Callan Bentley over at Mountain Beltway just posted about Aden Crater, and I though i would share a few photos from Kilbourne Hole, a nearby maar volcanic crater. It’s only about 15 miles from my childhood home, and I went there quite a bit in high school, both for geology and just to get out into the desert (mainly to drink beer).
Geologically speaking, it is the crater that resulted from a magmato-phreatic explosion, or when, as Wikipedia says:
rising magma super-heats water-saturated earth, far enough below the surface that a high pressure can be contained. At some point, the pressure is too much, and a steam explosion occurs, throwing the earth out in a catastrophic event. Country rocks are fragmented and expelled in the atmosphere (together with fragments of the magma), eventually creating a deep crater, the bottom of which sits below the pre-eruptive ground surface.
For some nice images of other maars in action, go here. The main reason I like these features so much is that the ash cloud that the eruption produces (called a base surge) is a sediment gravity flow (just like a snow avalanche and a turbidity current).

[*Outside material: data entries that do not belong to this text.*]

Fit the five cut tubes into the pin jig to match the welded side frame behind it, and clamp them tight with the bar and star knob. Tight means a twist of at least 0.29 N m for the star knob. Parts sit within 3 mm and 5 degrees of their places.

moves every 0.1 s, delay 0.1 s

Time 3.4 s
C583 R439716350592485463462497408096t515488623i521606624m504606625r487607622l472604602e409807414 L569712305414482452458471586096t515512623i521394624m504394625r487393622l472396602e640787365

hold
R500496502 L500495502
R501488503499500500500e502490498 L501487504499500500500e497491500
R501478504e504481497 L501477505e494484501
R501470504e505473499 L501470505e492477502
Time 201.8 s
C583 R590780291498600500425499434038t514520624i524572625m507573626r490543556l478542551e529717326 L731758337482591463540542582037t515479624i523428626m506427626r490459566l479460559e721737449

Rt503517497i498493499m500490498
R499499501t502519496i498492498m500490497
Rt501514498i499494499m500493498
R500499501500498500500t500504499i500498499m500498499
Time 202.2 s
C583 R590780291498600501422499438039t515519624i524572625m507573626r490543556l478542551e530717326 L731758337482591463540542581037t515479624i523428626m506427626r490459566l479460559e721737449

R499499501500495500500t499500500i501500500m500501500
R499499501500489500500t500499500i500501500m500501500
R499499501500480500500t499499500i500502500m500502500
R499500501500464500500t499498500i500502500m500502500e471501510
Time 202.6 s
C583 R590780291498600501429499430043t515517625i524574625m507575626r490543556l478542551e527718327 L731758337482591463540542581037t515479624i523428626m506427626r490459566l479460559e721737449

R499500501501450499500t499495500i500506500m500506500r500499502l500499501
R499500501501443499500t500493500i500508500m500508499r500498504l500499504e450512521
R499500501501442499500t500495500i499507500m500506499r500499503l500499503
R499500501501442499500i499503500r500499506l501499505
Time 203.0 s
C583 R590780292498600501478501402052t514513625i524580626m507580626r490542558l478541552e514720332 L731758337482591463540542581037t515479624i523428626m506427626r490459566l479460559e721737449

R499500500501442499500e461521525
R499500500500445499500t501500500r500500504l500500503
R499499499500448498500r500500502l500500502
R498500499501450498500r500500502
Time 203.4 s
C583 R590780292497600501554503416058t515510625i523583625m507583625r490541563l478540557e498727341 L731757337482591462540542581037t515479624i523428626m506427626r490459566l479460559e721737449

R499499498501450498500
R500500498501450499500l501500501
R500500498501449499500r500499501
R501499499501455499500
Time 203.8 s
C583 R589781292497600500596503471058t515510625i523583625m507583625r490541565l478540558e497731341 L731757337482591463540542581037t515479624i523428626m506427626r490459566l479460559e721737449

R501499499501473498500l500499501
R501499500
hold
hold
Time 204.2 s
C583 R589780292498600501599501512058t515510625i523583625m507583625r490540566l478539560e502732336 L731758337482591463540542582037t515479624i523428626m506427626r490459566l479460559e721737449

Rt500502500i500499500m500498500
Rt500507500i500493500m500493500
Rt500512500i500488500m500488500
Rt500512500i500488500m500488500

So, these are just really hot turbidity currents on land!
Looking on Google Earth at Kilbourne Hole and nearby Hunt Hole, you see one peculiar thing – there is a prominent ridge on the eastern side of the crater, but not the western side. This is thought to be due to westerly winds (i.e., winds out of the west blowing eastward) during the eruption that pushed most of the ash to the east. The wind in west Texas and southeastern New Mexico usually blows out of the west, and since this eruption only occurred ~25,000 years ago, I think that explanation makes good sense.
In the above photo, you can see the ridges on the eastern side of the crater, and I made a simple cross section showing the formation of the ridges and dunes from the explosion. Type in these coordinates in Google Earth to get you there – take a look at it yourself! 31°58’19.35″N, 106°57’45.23″W.
Looking north, you can see the right hand side (eastern) ridge is much higher than the western ridge. This is due to the wind blowing the exploded ash and bombs eastward. The crater is large – 2 x 3 km and 12 m deep – looks impressive from the ground:
One of the biggest attractions at Kilbourne Hole are the xenoliths full of beautiful green olivine – Callan has some nice photos here. However, we came to look at the base surge deposits on the rim of the crater, which formed when ash was falling after the explosion and piling up into big dunes and ridges on the eastern side of the crater. They are impressive, and quite thick:
In the above photo you can see many dune forms, which are all made of accretionary lapilli, which are basically sand-size ash clumps. If you want to learn more about these kinds of deposits, take a look at this thesis. A detailed photo of the lapilli is below.
Note that these deposits are normally graded (biggest grains on the bottom), as is common in many places where sediment gravity flows deposit sediment. Almost all turbidites are normally graded – see here and here for more info. And if you ever drive through the area, do yourself a favor and take a trip out to Kilbourne Hole (only takes 1 hour from downtown El Paso) – you’ll be glad you did.